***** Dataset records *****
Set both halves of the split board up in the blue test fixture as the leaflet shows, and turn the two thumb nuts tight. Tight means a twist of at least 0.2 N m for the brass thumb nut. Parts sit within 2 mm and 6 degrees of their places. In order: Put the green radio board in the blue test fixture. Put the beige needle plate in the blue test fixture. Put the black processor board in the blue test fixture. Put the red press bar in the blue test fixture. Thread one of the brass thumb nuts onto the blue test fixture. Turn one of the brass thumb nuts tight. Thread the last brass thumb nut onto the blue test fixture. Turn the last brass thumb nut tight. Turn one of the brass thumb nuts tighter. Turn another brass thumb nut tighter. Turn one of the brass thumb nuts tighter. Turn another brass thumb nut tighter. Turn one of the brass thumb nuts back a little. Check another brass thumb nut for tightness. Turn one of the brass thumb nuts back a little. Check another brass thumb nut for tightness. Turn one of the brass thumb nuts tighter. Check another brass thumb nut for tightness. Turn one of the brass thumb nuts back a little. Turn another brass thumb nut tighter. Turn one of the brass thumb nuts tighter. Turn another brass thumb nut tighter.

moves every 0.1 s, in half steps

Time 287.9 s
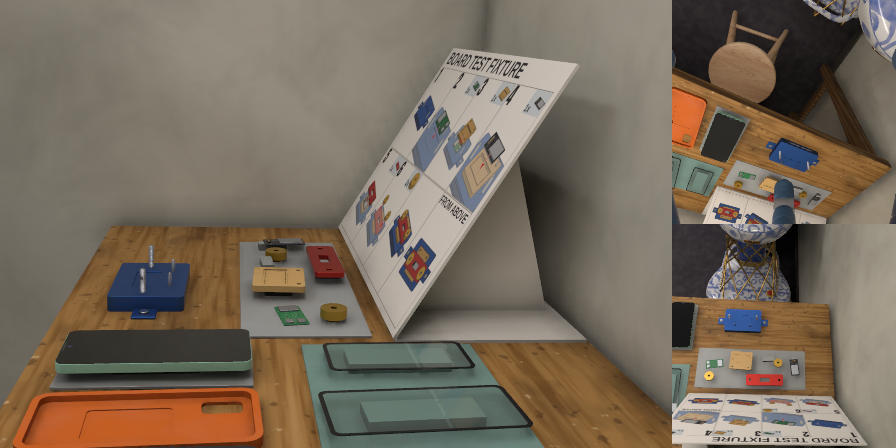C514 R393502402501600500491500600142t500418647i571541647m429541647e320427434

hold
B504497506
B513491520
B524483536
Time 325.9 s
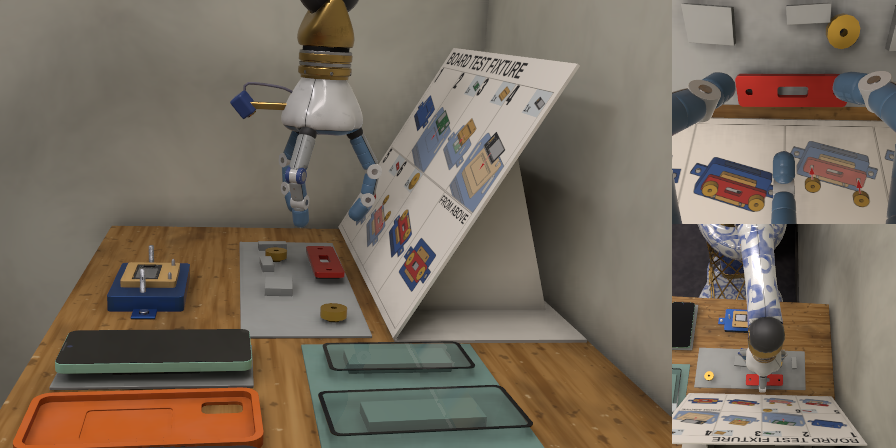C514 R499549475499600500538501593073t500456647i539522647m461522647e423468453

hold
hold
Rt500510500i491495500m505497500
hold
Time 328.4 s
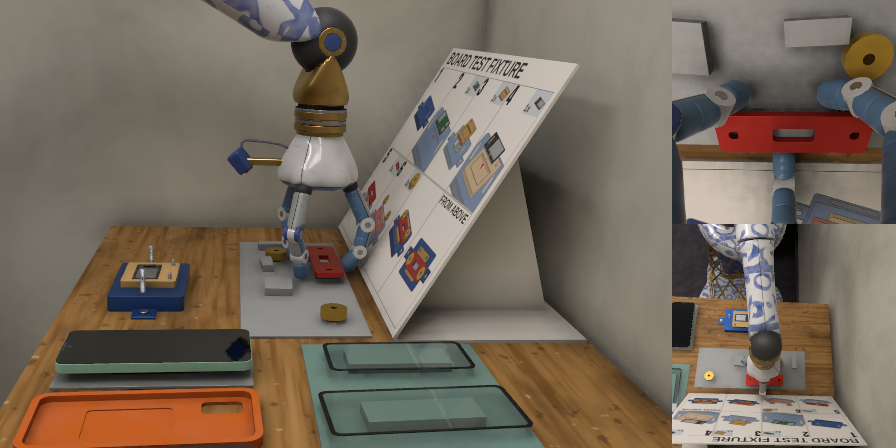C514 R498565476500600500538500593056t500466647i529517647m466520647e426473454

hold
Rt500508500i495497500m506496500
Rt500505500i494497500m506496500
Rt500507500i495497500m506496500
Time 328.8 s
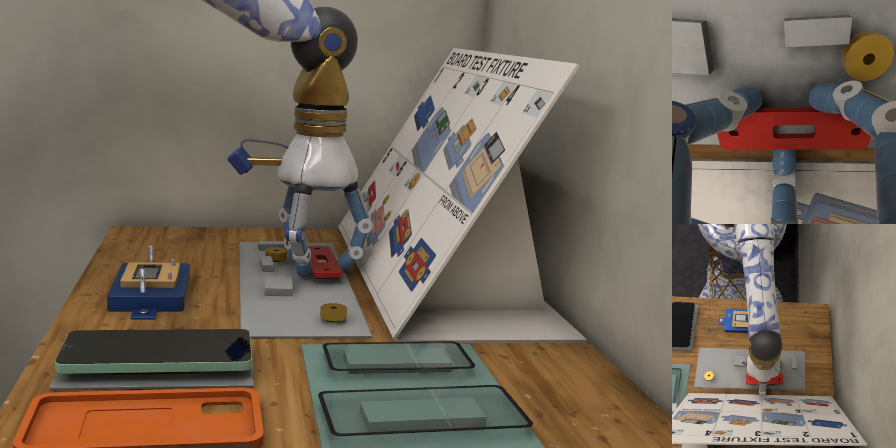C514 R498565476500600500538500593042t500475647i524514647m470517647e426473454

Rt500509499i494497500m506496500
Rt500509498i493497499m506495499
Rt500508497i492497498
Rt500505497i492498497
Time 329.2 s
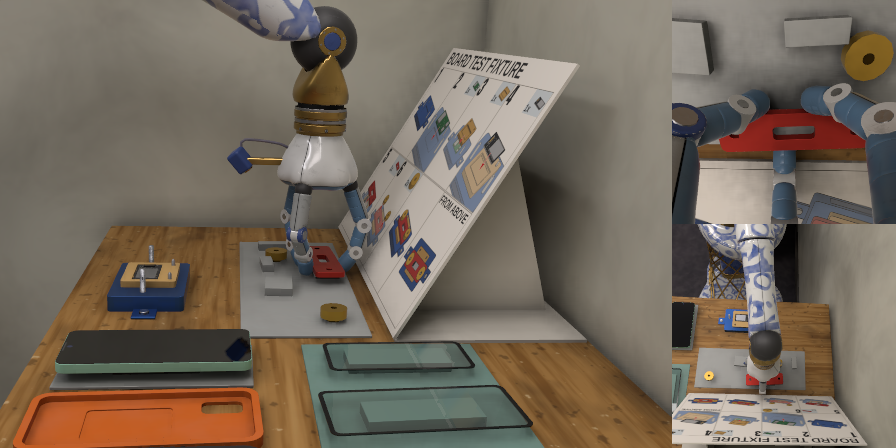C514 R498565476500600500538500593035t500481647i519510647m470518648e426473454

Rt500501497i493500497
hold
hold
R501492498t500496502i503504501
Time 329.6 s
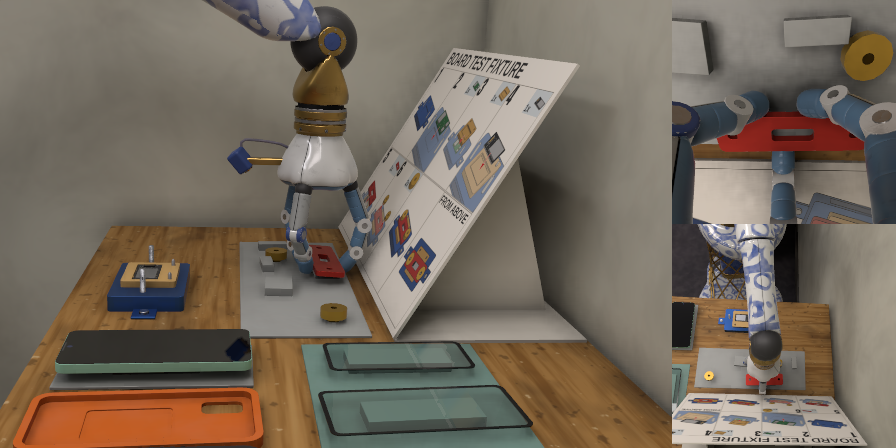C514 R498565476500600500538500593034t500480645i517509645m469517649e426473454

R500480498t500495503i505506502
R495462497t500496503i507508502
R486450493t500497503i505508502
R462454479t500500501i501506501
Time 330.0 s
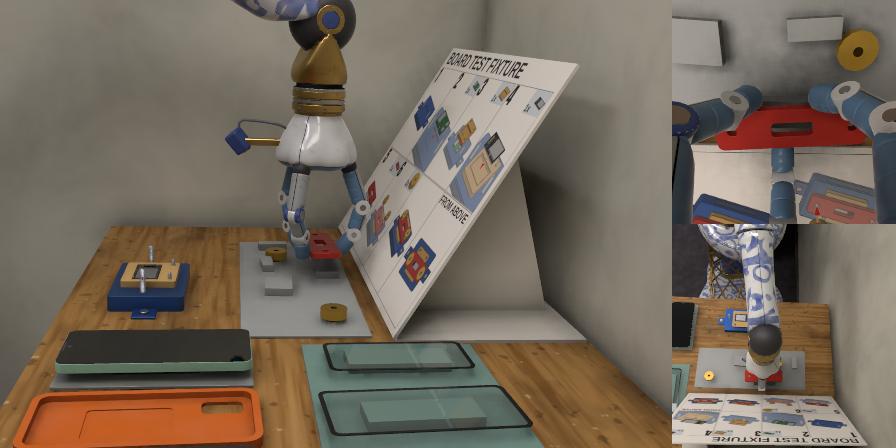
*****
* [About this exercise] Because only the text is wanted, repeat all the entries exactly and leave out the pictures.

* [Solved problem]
Set both halves of the split board up in the blue test fixture as the leaflet shows, and turn the two thumb nuts tight. Tight means a twist of at least 0.2 N m for the brass thumb nut. Parts sit within 2 mm and 6 degrees of their places. In order: Put the green radio board in the blue test fixture. Put the beige needle plate in the blue test fixture. Put the black processor board in the blue test fixture. Put the red press bar in the blue test fixture. Thread one of the brass thumb nuts onto the blue test fixture. Turn one of the brass thumb nuts tight. Thread the last brass thumb nut onto the blue test fixture. Turn the last brass thumb nut tight. Turn one of the brass thumb nuts tighter. Turn another brass thumb nut tighter. Turn one of the brass thumb nuts tighter. Turn another brass thumb nut tighter. Turn one of the brass thumb nuts back a little. Check another brass thumb nut for tightness. Turn one of the brass thumb nuts back a little. Check another brass thumb nut for tightness. Turn one of the brass thumb nuts tighter. Check another brass thumb nut for tightness. Turn one of the brass thumb nuts back a little. Turn another brass thumb nut tighter. Turn one of the brass thumb nuts tighter. Turn another brass thumb nut tighter.

moves every 0.1 s, in half steps

Time 287.9 s
C514 R393502402501600500491500600142t500418647i571541647m429541647e320427434

hold
B504497506
B513491520
B524483536
Time 325.9 s
C514 R499549475499600500538501593073t500456647i539522647m461522647e423468453

hold
hold
Rt500510500i491495500m505497500
hold
Time 328.4 s
C514 R498565476500600500538500593056t500466647i529517647m466520647e426473454

hold
Rt500508500i495497500m506496500
Rt500505500i494497500m506496500
Rt500507500i495497500m506496500
Time 328.8 s
C514 R498565476500600500538500593042t500475647i524514647m470517647e426473454

Rt500509499i494497500m506496500
Rt500509498i493497499m506495499
Rt500508497i492497498
Rt500505497i492498497
Time 329.2 s
C514 R498565476500600500538500593035t500481647i519510647m470518648e426473454

Rt500501497i493500497
hold
hold
R501492498t500496502i503504501
Time 329.6 s
C514 R498565476500600500538500593034t500480645i517509645m469517649e426473454

R500480498t500495503i505506502
R495462497t500496503i507508502
R486450493t500497503i505508502
R462454479t500500501i501506501
Time 330.0 s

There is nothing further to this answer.